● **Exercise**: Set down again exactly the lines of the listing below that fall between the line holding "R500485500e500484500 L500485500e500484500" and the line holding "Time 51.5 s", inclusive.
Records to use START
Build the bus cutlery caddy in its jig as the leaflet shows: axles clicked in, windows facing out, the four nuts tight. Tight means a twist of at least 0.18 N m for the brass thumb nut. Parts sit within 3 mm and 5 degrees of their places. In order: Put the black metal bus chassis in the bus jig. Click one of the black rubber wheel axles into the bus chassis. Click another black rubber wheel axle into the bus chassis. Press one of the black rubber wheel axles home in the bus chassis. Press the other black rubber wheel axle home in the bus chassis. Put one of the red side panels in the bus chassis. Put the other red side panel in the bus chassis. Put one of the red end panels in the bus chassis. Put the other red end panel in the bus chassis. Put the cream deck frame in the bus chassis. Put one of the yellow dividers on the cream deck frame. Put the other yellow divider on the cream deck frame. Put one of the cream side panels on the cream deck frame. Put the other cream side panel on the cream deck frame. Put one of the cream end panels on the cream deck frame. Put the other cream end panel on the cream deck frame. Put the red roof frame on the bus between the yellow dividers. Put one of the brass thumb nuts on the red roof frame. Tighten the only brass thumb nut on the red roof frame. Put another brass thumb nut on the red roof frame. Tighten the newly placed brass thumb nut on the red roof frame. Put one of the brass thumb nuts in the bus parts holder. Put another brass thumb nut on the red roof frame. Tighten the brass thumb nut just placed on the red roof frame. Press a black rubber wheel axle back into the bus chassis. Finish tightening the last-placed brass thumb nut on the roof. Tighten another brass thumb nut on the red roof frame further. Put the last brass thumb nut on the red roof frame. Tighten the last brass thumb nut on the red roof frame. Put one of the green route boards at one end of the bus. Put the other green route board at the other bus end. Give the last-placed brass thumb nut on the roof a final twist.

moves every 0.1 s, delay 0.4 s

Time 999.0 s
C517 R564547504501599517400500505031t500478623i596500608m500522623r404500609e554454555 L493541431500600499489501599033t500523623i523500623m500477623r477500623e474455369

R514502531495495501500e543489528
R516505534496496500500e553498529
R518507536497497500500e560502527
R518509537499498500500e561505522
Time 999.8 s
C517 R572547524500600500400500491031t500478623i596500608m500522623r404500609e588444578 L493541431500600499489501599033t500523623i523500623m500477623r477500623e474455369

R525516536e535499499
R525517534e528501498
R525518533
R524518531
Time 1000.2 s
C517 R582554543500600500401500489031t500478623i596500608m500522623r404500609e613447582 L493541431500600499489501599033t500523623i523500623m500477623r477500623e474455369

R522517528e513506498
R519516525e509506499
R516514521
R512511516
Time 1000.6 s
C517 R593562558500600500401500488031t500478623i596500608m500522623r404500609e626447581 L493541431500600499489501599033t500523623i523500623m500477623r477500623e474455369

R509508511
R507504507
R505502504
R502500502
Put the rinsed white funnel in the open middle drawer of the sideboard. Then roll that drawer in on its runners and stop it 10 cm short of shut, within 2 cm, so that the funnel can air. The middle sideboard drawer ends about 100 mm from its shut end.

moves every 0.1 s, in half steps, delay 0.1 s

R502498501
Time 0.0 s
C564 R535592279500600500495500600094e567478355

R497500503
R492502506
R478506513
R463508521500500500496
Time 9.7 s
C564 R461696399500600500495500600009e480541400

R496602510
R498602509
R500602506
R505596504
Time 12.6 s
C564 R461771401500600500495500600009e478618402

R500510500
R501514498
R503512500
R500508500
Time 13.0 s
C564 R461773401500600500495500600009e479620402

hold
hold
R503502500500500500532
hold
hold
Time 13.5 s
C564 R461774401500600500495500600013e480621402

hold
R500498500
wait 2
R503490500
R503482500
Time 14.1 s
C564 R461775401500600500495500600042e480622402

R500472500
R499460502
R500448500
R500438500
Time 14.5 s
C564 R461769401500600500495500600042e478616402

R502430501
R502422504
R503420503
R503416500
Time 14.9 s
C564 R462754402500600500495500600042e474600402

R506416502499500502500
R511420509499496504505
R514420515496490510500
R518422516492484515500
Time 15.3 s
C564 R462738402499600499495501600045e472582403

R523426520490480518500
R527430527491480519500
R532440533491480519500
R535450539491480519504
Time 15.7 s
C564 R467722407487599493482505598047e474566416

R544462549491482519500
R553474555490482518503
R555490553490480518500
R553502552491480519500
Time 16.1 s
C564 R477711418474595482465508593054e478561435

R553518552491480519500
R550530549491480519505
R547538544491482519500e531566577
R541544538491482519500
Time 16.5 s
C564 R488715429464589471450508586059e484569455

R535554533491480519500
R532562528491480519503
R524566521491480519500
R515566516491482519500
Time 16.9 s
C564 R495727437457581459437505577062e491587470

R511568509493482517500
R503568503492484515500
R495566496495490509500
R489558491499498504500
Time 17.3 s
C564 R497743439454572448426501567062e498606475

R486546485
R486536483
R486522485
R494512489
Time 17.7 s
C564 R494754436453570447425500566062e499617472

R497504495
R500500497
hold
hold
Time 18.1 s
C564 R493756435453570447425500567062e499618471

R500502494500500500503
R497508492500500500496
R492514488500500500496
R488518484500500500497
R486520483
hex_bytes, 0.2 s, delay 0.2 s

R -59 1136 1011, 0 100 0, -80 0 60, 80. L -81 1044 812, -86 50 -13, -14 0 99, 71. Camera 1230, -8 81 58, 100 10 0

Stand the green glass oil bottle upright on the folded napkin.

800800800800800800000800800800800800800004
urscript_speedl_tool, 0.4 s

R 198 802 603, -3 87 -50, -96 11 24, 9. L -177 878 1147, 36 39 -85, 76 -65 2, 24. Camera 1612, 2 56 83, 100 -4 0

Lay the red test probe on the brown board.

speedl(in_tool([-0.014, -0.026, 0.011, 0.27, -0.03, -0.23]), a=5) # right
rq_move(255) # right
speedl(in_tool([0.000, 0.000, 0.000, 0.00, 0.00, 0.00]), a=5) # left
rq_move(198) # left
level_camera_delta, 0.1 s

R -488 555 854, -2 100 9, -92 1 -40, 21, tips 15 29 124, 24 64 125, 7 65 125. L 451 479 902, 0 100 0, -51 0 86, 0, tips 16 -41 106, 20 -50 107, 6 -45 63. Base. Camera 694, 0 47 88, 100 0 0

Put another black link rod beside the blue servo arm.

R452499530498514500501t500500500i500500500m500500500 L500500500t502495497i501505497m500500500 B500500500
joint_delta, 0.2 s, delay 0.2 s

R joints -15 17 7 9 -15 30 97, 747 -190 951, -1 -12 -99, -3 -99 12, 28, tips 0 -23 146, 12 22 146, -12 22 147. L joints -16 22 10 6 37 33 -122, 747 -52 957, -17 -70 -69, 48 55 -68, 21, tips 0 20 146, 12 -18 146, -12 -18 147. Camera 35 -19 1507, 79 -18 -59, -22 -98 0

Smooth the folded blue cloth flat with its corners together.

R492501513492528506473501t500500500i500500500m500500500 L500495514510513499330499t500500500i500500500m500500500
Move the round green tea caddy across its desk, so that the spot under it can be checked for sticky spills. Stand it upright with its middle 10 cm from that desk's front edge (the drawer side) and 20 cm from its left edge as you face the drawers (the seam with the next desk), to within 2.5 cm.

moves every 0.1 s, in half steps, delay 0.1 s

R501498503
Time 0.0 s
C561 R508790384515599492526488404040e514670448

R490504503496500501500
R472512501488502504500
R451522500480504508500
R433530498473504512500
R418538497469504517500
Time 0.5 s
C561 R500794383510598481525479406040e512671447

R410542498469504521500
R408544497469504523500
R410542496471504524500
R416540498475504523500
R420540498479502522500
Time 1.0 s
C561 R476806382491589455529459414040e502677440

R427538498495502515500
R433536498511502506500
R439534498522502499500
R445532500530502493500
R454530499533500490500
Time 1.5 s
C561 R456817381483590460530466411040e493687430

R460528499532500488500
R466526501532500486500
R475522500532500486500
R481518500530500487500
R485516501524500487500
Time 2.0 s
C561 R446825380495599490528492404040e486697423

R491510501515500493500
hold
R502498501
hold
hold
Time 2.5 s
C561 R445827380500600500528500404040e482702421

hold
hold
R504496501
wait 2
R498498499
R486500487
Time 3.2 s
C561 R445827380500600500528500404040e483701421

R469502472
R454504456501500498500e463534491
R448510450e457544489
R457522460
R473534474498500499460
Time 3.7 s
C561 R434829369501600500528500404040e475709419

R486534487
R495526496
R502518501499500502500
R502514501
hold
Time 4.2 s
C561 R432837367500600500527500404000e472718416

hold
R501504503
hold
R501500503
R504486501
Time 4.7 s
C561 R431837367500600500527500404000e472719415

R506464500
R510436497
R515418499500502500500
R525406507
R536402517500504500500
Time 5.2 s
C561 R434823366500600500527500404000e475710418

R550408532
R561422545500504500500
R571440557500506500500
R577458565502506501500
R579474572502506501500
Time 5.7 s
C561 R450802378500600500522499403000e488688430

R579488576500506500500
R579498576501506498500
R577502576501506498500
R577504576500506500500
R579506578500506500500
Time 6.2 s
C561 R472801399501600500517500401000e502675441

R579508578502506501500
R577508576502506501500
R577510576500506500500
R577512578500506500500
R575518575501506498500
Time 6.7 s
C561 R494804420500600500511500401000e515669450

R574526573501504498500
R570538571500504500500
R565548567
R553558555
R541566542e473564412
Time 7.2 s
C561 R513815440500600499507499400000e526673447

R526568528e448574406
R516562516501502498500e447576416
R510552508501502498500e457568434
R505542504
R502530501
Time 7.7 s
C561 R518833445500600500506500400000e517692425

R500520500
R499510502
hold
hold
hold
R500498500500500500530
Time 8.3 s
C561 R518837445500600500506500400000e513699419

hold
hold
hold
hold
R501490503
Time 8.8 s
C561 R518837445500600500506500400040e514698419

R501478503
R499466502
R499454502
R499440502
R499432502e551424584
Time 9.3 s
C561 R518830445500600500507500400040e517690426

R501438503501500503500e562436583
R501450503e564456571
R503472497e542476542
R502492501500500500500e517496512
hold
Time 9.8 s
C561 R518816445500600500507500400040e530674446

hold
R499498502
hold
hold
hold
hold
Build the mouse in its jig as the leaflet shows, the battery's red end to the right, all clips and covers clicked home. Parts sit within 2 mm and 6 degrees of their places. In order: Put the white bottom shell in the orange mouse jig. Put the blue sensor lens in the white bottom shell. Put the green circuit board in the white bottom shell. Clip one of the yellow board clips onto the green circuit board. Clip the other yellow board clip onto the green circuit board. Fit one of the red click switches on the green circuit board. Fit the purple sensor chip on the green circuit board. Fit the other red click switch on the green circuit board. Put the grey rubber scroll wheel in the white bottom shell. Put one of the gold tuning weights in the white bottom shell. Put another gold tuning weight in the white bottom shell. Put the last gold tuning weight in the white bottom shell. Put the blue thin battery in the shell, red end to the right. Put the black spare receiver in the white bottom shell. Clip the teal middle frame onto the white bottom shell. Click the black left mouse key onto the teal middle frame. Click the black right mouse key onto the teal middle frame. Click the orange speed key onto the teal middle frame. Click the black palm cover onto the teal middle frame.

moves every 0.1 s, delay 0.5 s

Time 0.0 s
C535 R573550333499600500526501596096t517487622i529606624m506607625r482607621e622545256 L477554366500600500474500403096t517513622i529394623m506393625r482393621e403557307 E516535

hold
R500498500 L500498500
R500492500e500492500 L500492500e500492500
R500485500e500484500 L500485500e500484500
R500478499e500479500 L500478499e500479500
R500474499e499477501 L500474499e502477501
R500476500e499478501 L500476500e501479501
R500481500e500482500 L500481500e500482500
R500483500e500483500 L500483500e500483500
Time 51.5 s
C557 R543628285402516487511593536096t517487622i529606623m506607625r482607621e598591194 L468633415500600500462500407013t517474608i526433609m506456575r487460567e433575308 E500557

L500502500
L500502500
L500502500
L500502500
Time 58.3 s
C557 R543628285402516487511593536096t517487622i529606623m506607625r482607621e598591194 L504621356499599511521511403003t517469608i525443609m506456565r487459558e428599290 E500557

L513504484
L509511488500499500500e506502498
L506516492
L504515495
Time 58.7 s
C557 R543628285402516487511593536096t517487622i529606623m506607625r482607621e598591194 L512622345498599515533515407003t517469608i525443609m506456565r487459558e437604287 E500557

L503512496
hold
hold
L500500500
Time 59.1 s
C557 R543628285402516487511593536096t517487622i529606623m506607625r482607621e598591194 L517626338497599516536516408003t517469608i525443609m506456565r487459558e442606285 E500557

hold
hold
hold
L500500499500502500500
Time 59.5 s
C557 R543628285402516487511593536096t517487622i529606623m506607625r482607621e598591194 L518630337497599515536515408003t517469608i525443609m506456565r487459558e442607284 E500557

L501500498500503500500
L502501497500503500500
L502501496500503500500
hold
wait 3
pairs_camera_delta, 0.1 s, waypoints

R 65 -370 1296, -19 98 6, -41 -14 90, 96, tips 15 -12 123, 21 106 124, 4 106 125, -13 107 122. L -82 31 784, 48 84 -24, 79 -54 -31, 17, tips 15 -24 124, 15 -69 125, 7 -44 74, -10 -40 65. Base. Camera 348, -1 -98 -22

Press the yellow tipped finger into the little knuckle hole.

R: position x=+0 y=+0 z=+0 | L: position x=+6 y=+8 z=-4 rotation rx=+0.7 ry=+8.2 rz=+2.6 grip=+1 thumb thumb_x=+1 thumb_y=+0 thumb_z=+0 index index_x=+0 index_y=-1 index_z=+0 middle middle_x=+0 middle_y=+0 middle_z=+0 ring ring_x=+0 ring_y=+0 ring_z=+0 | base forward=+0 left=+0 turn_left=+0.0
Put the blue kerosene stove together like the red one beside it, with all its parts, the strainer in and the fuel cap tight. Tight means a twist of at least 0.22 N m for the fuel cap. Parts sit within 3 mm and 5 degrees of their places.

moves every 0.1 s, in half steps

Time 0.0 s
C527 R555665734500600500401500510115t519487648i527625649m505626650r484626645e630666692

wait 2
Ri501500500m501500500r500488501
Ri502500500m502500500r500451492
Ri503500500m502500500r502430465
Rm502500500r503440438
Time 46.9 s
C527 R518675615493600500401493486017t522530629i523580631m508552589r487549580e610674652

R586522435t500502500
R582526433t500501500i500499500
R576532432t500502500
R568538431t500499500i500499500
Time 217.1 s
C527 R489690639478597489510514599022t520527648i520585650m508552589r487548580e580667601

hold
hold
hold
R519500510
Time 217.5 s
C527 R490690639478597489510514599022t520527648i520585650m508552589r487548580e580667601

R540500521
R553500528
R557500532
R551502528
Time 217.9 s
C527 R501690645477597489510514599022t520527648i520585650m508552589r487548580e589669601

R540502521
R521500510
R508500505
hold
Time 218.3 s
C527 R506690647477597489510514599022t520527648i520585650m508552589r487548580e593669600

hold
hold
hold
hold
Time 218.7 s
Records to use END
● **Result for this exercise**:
R500485500e500484500 L500485500e500484500
R500478499e500479500 L500478499e500479500
R500474499e499477501 L500474499e502477501
R500476500e499478501 L500476500e501479501
R500481500e500482500 L500481500e500482500
R500483500e500483500 L500483500e500483500
Time 51.5 s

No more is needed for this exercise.